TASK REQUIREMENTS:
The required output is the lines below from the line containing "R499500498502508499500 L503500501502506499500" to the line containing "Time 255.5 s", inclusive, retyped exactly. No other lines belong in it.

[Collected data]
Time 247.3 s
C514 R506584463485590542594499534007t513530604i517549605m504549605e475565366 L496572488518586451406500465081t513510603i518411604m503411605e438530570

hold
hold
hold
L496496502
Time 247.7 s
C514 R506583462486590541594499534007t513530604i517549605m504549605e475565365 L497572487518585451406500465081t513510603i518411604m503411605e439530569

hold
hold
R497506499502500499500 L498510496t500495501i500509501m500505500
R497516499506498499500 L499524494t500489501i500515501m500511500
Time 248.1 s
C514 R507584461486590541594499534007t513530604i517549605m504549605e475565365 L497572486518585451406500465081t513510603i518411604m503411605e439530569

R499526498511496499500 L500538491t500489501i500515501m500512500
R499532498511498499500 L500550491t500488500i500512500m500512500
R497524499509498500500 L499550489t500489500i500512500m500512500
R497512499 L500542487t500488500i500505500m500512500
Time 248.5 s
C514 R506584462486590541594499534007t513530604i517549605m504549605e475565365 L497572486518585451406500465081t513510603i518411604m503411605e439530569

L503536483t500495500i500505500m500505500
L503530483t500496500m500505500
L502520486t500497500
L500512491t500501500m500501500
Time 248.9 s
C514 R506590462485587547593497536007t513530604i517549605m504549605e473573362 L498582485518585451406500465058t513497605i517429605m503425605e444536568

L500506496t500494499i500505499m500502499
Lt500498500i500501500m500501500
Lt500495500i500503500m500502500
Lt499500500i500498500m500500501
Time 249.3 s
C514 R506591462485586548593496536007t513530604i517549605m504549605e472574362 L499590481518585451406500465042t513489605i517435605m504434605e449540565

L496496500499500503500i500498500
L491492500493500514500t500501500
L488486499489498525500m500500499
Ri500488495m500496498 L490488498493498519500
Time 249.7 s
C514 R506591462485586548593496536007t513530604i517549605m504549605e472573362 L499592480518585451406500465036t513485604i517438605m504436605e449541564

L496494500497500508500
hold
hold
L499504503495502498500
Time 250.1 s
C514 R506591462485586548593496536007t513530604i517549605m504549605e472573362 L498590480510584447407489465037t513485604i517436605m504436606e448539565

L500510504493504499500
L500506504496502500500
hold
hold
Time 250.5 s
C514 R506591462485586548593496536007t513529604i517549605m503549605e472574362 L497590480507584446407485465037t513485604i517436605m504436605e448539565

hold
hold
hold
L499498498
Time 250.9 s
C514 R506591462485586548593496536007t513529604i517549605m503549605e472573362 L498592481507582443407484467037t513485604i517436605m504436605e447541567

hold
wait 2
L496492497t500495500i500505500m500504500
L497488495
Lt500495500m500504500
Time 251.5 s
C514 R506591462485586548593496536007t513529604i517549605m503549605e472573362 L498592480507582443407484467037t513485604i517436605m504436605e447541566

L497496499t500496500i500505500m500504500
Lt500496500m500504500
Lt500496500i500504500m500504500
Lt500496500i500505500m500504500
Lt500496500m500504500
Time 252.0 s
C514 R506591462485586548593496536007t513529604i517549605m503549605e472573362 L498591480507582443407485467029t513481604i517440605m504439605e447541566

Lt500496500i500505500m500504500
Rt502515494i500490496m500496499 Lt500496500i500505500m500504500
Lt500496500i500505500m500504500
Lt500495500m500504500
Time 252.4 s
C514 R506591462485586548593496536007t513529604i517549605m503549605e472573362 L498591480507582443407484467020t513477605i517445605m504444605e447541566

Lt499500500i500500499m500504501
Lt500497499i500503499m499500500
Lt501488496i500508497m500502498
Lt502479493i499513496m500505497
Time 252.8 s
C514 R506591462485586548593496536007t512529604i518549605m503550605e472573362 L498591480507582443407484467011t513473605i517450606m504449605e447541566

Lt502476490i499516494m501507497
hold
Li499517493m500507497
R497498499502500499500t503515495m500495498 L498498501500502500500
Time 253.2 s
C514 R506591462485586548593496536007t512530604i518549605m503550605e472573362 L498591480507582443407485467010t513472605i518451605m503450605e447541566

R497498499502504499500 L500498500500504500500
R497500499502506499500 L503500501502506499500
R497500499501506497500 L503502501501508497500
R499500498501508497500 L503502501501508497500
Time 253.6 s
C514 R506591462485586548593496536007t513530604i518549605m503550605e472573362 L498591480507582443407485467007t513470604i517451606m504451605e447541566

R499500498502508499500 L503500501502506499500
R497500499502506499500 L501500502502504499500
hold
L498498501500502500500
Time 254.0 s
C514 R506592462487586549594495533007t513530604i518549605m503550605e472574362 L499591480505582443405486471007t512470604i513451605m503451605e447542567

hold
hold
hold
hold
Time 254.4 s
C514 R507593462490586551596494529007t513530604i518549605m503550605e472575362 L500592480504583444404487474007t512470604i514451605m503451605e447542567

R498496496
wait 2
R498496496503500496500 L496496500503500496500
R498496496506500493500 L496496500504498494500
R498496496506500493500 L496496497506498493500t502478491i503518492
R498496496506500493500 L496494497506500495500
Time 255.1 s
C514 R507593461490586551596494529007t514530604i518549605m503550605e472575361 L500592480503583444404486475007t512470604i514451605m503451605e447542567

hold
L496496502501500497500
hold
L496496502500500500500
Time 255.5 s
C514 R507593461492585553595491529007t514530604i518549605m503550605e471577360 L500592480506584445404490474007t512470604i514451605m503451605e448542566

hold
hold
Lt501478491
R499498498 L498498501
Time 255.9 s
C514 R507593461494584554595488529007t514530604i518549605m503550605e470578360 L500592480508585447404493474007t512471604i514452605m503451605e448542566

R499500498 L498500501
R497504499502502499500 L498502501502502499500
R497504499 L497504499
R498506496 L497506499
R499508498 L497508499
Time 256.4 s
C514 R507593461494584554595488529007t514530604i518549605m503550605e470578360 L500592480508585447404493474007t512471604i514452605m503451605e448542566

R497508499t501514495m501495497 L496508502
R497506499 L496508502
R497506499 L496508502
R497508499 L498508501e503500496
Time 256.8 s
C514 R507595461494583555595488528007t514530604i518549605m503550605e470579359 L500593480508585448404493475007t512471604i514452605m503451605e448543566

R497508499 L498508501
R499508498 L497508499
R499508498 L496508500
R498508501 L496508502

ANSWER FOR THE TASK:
R499500498502508499500 L503500501502506499500
R497500499502506499500 L501500502502504499500
hold
L498498501500502500500
Time 254.0 s
C514 R506592462487586549594495533007t513530604i518549605m503550605e472574362 L499591480505582443405486471007t512470604i513451605m503451605e447542567

hold
hold
hold
hold
Time 254.4 s
C514 R507593462490586551596494529007t513530604i518549605m503550605e472575362 L500592480504583444404487474007t512470604i514451605m503451605e447542567

R498496496
wait 2
R498496496503500496500 L496496500503500496500
R498496496506500493500 L496496500504498494500
R498496496506500493500 L496496497506498493500t502478491i503518492
R498496496506500493500 L496494497506500495500
Time 255.1 s
C514 R507593461490586551596494529007t514530604i518549605m503550605e472575361 L500592480503583444404486475007t512470604i514451605m503451605e447542567

hold
L496496502501500497500
hold
L496496502500500500500
Time 255.5 s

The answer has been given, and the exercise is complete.